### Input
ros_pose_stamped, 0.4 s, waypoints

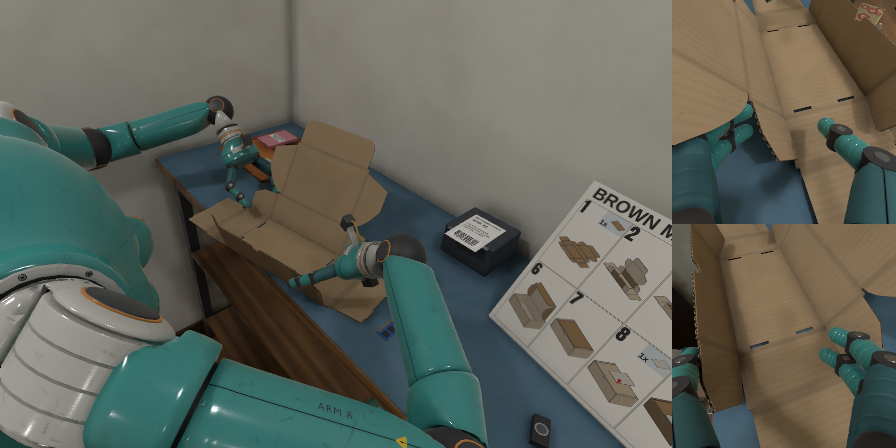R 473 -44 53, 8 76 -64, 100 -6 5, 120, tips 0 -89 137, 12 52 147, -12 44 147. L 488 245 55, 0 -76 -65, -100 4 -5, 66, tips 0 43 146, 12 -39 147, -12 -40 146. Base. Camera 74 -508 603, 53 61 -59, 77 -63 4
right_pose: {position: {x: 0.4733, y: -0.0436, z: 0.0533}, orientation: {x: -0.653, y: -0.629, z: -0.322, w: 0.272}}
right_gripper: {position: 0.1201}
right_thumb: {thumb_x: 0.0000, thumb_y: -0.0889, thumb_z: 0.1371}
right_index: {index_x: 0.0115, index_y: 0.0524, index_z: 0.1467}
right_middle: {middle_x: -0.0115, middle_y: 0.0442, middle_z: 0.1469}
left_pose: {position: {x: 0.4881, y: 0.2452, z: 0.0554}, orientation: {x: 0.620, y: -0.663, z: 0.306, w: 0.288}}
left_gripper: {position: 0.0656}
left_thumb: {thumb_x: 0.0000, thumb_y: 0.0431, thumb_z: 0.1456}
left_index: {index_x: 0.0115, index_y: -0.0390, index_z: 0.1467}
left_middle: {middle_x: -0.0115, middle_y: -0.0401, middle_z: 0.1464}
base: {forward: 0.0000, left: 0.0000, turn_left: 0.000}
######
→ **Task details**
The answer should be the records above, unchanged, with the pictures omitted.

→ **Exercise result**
ros_pose_stamped, 0.4 s, waypoints

R 473 -44 53, 8 76 -64, 100 -6 5, 120, tips 0 -89 137, 12 52 147, -12 44 147. L 488 245 55, 0 -76 -65, -100 4 -5, 66, tips 0 43 146, 12 -39 147, -12 -40 146. Base. Camera 74 -508 603, 53 61 -59, 77 -63 4
right_pose: {position: {x: 0.4733, y: -0.0436, z: 0.0533}, orientation: {x: -0.653, y: -0.629, z: -0.322, w: 0.272}}
right_gripper: {position: 0.1201}
right_thumb: {thumb_x: 0.0000, thumb_y: -0.0889, thumb_z: 0.1371}
right_index: {index_x: 0.0115, index_y: 0.0524, index_z: 0.1467}
right_middle: {middle_x: -0.0115, middle_y: 0.0442, middle_z: 0.1469}
left_pose: {position: {x: 0.4881, y: 0.2452, z: 0.0554}, orientation: {x: 0.620, y: -0.663, z: 0.306, w: 0.288}}
left_gripper: {position: 0.0656}
left_thumb: {thumb_x: 0.0000, thumb_y: 0.0431, thumb_z: 0.1456}
left_index: {index_x: 0.0115, index_y: -0.0390, index_z: 0.1467}
left_middle: {middle_x: -0.0115, middle_y: -0.0401, middle_z: 0.1464}
base: {forward: 0.0000, left: 0.0000, turn_left: 0.000}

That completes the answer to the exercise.